Ugula ne put que raconter comment lui et ses hommes, absorbés par le spectacle des danseuses, n'avaient pas remarqué ce qui se passait derrière eux. Ji Su, à ces mots, entra dans une rage folle et son fouet s'abattit sur Ugula comme un tourbillon

: «

Espèce d'ordure

! Ces huit enchanteresses t'ont ensorcelé, tu n'entends même plus l'appel du Dieu de la Guerre

! Tu es une honte pour les hommes

! À quoi bon vivre

? Autant mourir

!

»

« Mais ces huit femmes ont dansé… c’était vraiment magnifique… » Insensible à la douleur, Ugulayu a pris la défense des danseuses.

« Absurde ! À ta place, je n'aurais jamais cédé à la tentation de cette garce. Tu as causé la mort de tant de membres de ta tribu. Comment expliqueras-tu cela au Grand Khan à ton retour ? » Ses arguments ne firent qu'attiser la fureur de Ji Su. « Quelques femmes ordinaires, et tu es déjà tenté ? Pourquoi ne pas les enlever, tout simplement ? »

Ugula n'osa plus répliquer à haute voix et murmura à voix basse : « Si c'était vous, vous ne seriez naturellement pas tenté, mais je suis un homme normal, il serait étrange que je ne le sois pas… »
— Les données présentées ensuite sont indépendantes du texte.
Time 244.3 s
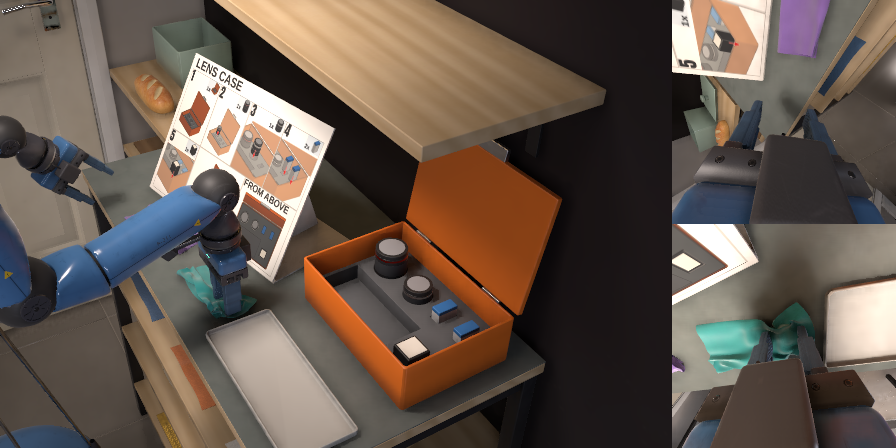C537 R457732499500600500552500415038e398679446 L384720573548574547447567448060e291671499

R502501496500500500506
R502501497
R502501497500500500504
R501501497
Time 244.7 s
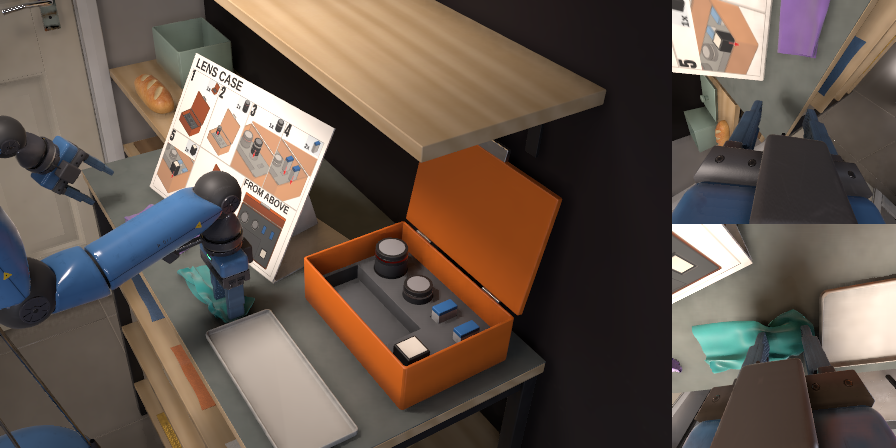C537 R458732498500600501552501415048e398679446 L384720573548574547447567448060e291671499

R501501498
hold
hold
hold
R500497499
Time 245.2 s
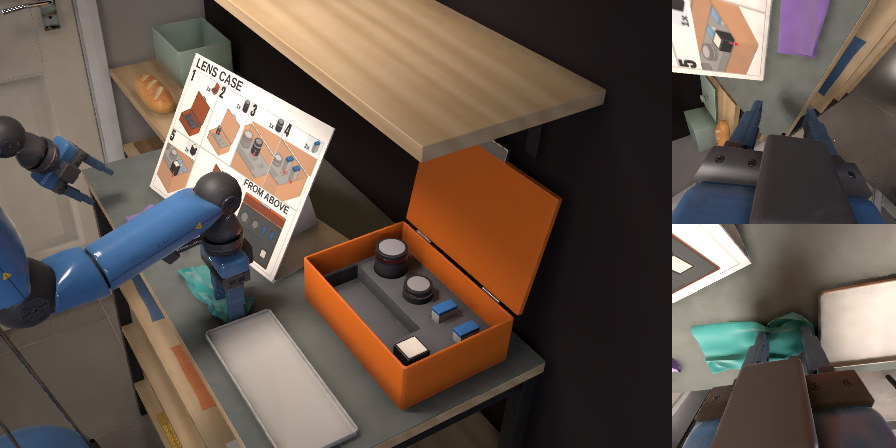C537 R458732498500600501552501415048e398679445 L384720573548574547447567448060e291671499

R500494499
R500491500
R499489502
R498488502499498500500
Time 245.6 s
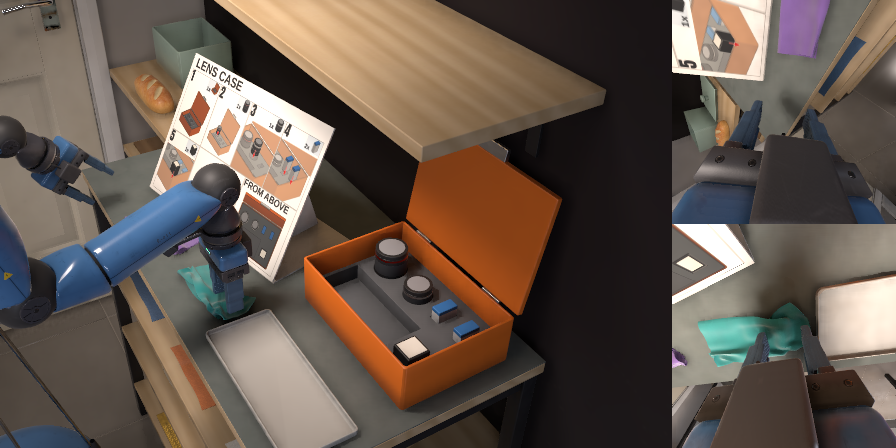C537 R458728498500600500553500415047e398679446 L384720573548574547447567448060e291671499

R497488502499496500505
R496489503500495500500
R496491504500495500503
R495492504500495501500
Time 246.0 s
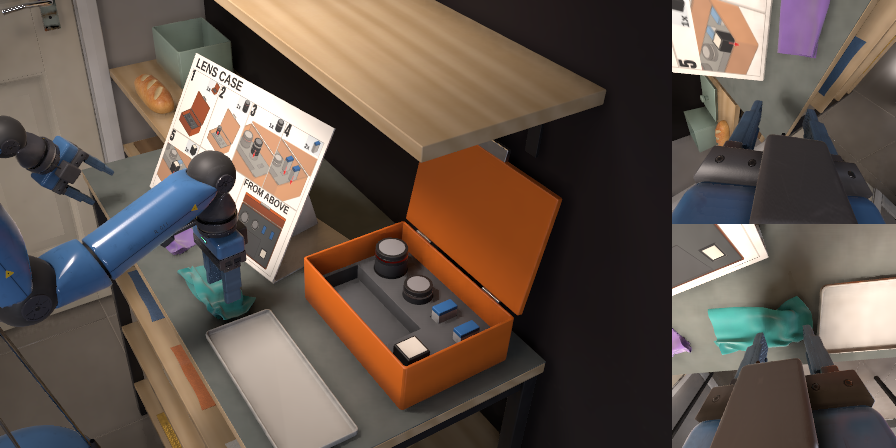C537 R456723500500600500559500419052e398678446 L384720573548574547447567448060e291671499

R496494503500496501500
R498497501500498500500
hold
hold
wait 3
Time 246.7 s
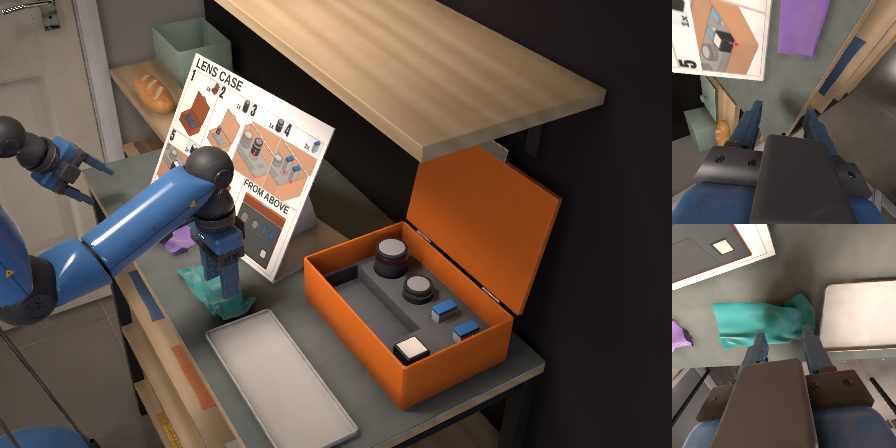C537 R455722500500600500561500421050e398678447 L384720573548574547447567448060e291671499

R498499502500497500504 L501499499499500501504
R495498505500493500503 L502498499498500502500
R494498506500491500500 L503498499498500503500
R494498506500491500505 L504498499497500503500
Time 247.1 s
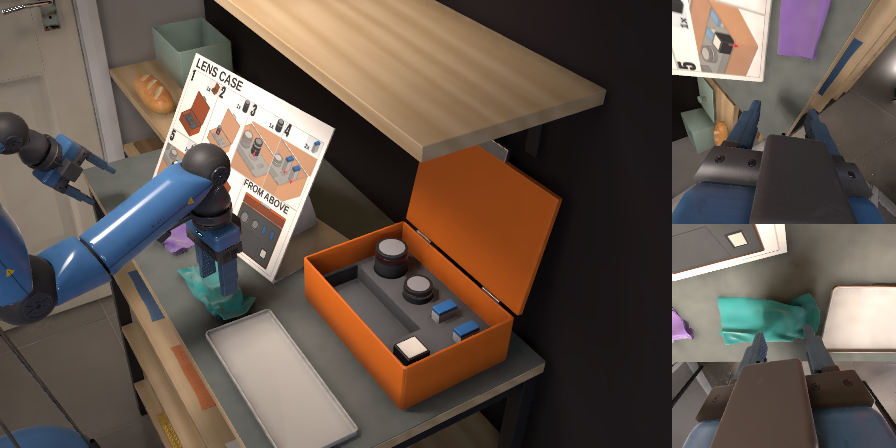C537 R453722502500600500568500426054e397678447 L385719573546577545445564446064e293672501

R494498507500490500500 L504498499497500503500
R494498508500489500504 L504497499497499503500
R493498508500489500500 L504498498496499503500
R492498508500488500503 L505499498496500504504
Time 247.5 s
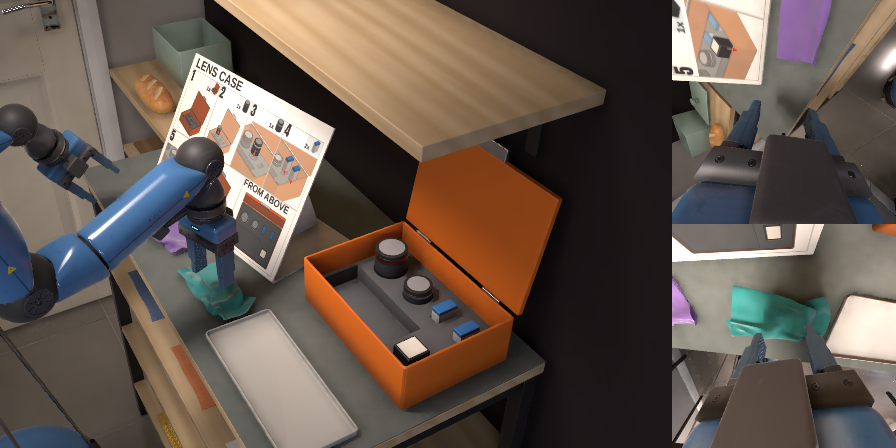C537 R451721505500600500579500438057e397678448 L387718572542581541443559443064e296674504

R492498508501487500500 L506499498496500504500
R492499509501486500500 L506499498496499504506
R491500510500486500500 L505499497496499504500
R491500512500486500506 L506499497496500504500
Le cœur de Ge Shun rata un battement. Se pourrait-il que ce monstre, Ji Su, vêtu d'une armure, ne soit pas un homme ordinaire

? Si tel était le cas, cela expliquerait son comportement si étrange. La voix de Ji Su se fit soudain glaciale en entendant les paroles de Wu Gu La

: «

Répète ça si tu l'oses

!

»

« Si je ne dis rien, alors… » Ugula réalisa son lapsus et se tut aussitôt, lançant un regard furieux à Ge Shun, pensif. Il semblait qu'elle était blâmée et menacée à cause de Ge Shun.

«

Rapport à Ji Su

!

» L’éclaireur accourut et dit

: «

Li Jun revient lentement avec un grand nombre de femmes, d’enfants, d’or et de soie

!

»

« Ah bon ? Tu crois pouvoir retourner en ville et riposter après une petite victoire ? » dit Ji Su. « Comment pourrais-je te laisser te terrer comme ça ! Troupes, écoutez-moi ! Li Jun transporte beaucoup d'enfants, d'or et de soie, il sera donc forcément ralenti. Donnez tout ce que vous avez et tuez-le sans laisser un seul survivant ! »
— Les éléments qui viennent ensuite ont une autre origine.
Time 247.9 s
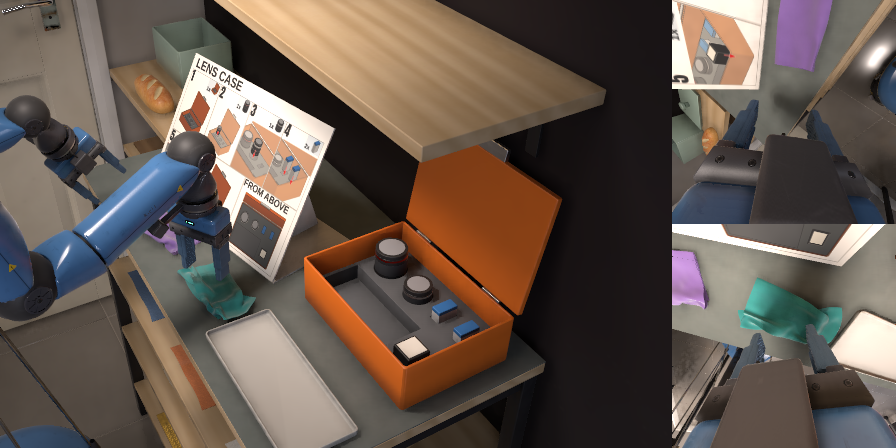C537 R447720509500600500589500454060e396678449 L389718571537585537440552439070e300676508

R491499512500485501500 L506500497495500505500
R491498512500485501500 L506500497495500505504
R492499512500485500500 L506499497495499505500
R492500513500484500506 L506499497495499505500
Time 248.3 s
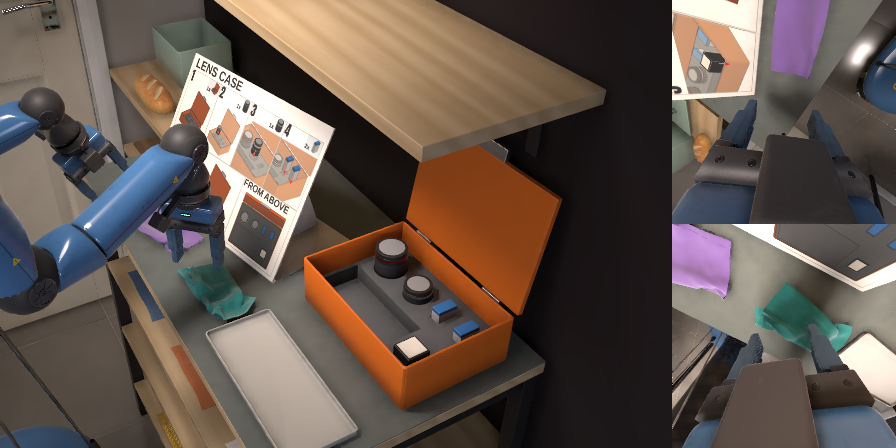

Au moment où Ge Shun allait parler, Ji Su leva les yeux au ciel, le faisant ravaler ses paroles. Puis, au milieu des cris de « Yo-ho ! », le peuple Rong se rassembla et chargea.

La poursuite dura presque toute la journée, couvrant plus de cent li à cheval. Ge Shun, malgré son habileté à dompter sa monture, ne faisait pas le poids face aux Rong, cavaliers nés, et se laissa peu à peu distancer. Ji Su, cependant, s'en réjouissait d'une certaine manière ; il éprouvait un étrange dégoût pour cet homme à l'air sournois et au visage de belette.

Sa monture était un destrier de choix, sélectionné parmi des milliers, et il galopait avec aisance. Au fond de lui, il éprouvait une certaine curiosité à l'égard de Li Jun, qui avait vaincu ses cinq mille cavaliers d'acier avec seulement huit belles concubines. Quelle serait l'expression de Li Jun s'il le voyait à la tête de quinze mille cavaliers à sa poursuite

? Pensant au sort tragique de ses milliers de clansmen lors de l'escarmouche, il brûlait d'impatience de voir le visage terrifié de Li Jun.

À l'horizon, il aperçut l'armée du Tigre d'Argent, conduisant des chariots et faisant avancer lentement le peuple. À leur vue, l'armée du Tigre d'Argent ne se dispersa pas et ne prit la fuite comme il l'avait imaginé. Au contraire, elle s'arrêta et le peuple fut placé au centre, protégé de toutes parts par des soldats.

«

Quelles ruses vont-ils encore nous jouer

?

» Repensant au plan initial de Li Jun impliquant une danseuse, Ji Su devint plus vigilante et n'osa pas se précipiter sur l'Armée du Tigre d'Argent. Elle décida d'attendre de voir quelle serait la première ruse de Li Jun.